After deploying around 60 pods on AKS which uses Rebus RabbitMq. During the initialization, some around 15 pods restart several times and then come into running state. Below error thrown by the components,
*Unhandled Exception: Rebus.Injection.ResolutionException: Could not resolve Rebus.Bus.IBus with decorator depth 0 - registrations: Rebus.Injection.Injectionist+Handler ---> RabbitMQ.Client.Exceptions.BrokerUnreachableException: None of the specified endpoints were reachable ---> System.AggregateException: One or more errors occurred. ---> RabbitMQ.Client.Exceptions.ConnectFailureException: Connection failed ---> System.Net.Sockets.SocketException: No such host is known
at System.Net.Dns.HostResolutionEndHelper(IAsyncResult asyncResult)
at System.Net.Dns.EndGetHostAddresses(IAsyncResult asyncResult)
at System.Threading.Tasks.TaskFactory`1.FromAsyncCoreLogic(IAsyncResult iar, Func`2 endFunction, Action`1 endAction, Task`1 promise, Boolean requiresSynchronization)
--- End of stack trace from previous location where exception was thrown ---
at System.Runtime.ExceptionServices.ExceptionDispatchInfo.Throw()
at System.Runtime.CompilerServices.TaskAwaiter.HandleNonSuccessAndDebuggerNotification(Task task)
at RabbitMQ.Client.TcpClientAdapter.<ConnectAsync>d__2.MoveNext()
--- End of stack trace from previous location where exception was thrown ---
at System.Runtime.ExceptionServices.ExceptionDispatchInfo.Throw()
at System.Runtime.CompilerServices.TaskAwaiter.HandleNonSuccessAndDebuggerNotification(Task task)
at RabbitMQ.Client.Impl.TaskExtensions.<TimeoutAfter>d__1.MoveNext()
--- End of stack trace from previous location where exception was thrown ---
at System.Runtime.ExceptionServices.ExceptionDispatchInfo.Throw()

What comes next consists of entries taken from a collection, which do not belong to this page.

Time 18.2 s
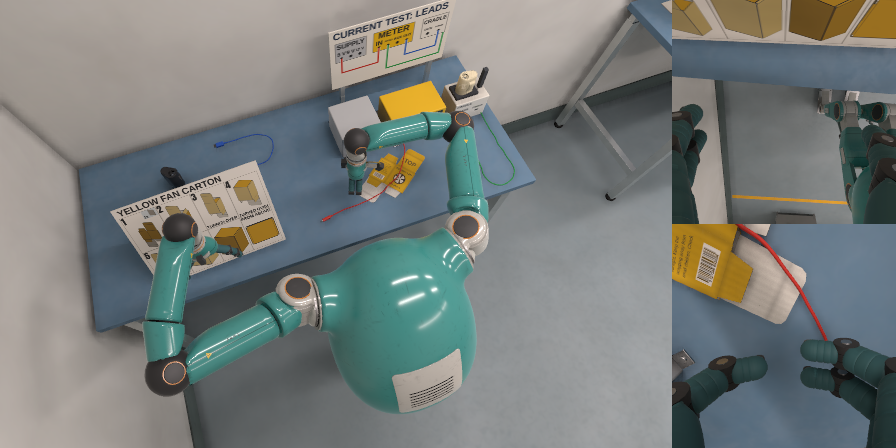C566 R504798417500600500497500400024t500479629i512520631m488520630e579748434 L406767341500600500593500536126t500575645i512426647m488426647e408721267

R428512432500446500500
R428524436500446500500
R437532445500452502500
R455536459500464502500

at System.Runtime.CompilerServices.TaskAwaiter.HandleNonSuccessAndDebuggerNotification(Task task)
at RabbitMQ.Client.Impl.SocketFrameHandler.ConnectOrFail(ITcpClient socket, AmqpTcpEndpoint endpoint, Int32 timeout)
--- End of inner exception stack trace ---
at RabbitMQ.Client.Impl.SocketFrameHandler.ConnectUsingAddressFamily(AmqpTcpEndpoint endpoint, Func`2 socketFactory, Int32 timeout, AddressFamily family)

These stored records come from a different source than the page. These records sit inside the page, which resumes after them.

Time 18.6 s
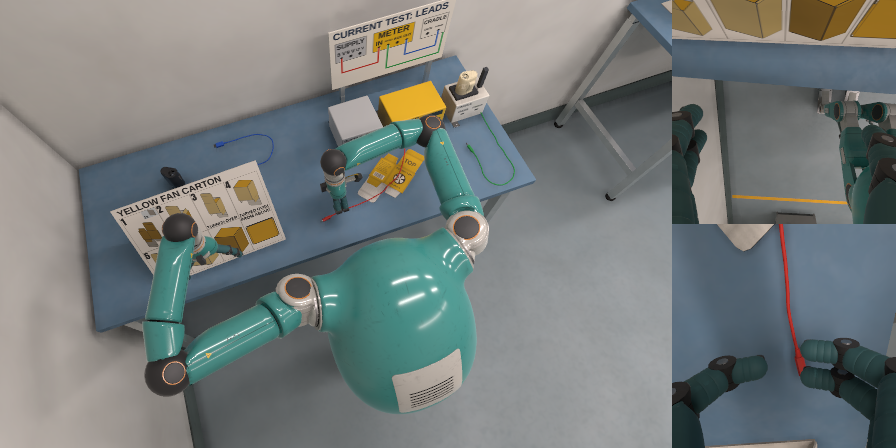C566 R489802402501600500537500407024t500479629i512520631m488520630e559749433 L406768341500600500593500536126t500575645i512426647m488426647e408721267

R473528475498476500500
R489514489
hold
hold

at RabbitMQ.Client.Impl.SocketFrameHandler..ctor(AmqpTcpEndpoint endpoint, Func`2 socketFactory, Int32 connectionTimeout, Int32 readTimeout, Int32 writeTimeout)
at RabbitMQ.Client.ConnectionFactory.CreateFrameHandler(AmqpTcpEndpoint endpoint)

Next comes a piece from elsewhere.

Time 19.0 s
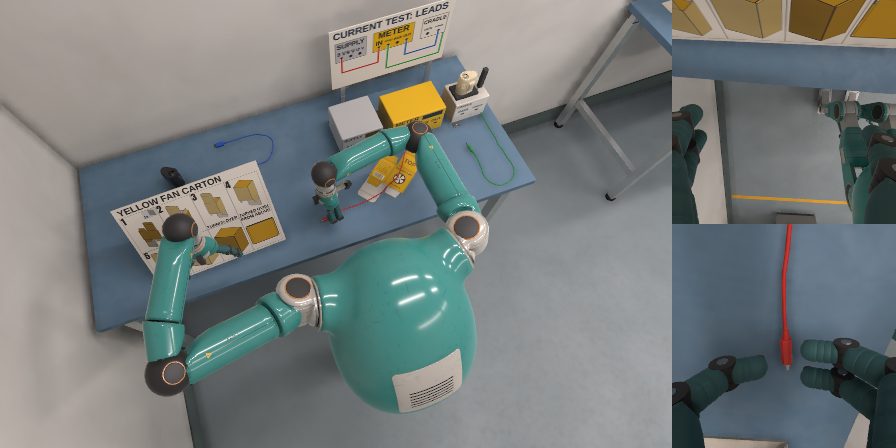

at RabbitMQ.Client.EndpointResolverExtensions.SelectOne[T](IEndpointResolver resolver, Func`2 selector)
--- End of inner exception stack trace ---
at RabbitMQ.Client.EndpointResolverExtensions.SelectOne[T](IEndpointResolver resolver, Func`2 selector)
at RabbitMQ.Client.Framing.Impl.AutorecoveringConnection.Init(IEndpointResolver endpoints)
at RabbitMQ.Client.ConnectionFactory.CreateConnection(IEndpointResolver endpointResolver, String clientProvidedName)
--- End of inner exception stack trace ---
at RabbitMQ.Client.ConnectionFactory.CreateConnection(IEndpointResolver endpointResolver, String clientProvidedName)
at Rebus.Internals.ConnectionManager.GetConnection()
at Rebus.RabbitMq.RabbitMqTransport.CreateQueue(String address)
at Rebus.Config.RebusConfigurer.<>c__DisplayClass12_0.<Start>b__26(IResolutionContext c)
at Rebus.Injection.Injectionist.ResolutionContext.Get[TService]()
--- End of inner exception stack trace ---
at Rebus.Injection.Injectionist.ResolutionContext.Get[TService]()
at Rebus.Injection.Injectionist.Get[TService]()
at Rebus.Config.RebusConfigurer.Start()
at Castle.Windsor.Installer.AssemblyInstaller.Install(IWindsorContainer container, IConfigurationStore store)
at Castle.Windsor.WindsorContainer.Install(IWindsorInstaller[] installers, DefaultComponentInstaller scope)
at Castle.Windsor.WindsorContainer.Install(IWindsorInstaller[] installers)
at RebusHost.Main(String[] args)*
Although there is a connection available to RabbitMq server but some pods on start give this error and after 3 to 5 restarts they are in successful running state. So not sure what will be causing pod to not get connected on first attempt itself. Any clue will be appreciated.
We are using Rebus 4.0 & RabbitMq 5.1.0.0 versions. Deploying the components(pods) on windows node of AKS. And on AKS running docker image of "rabbitmq:3-management" under linux node ofcourse.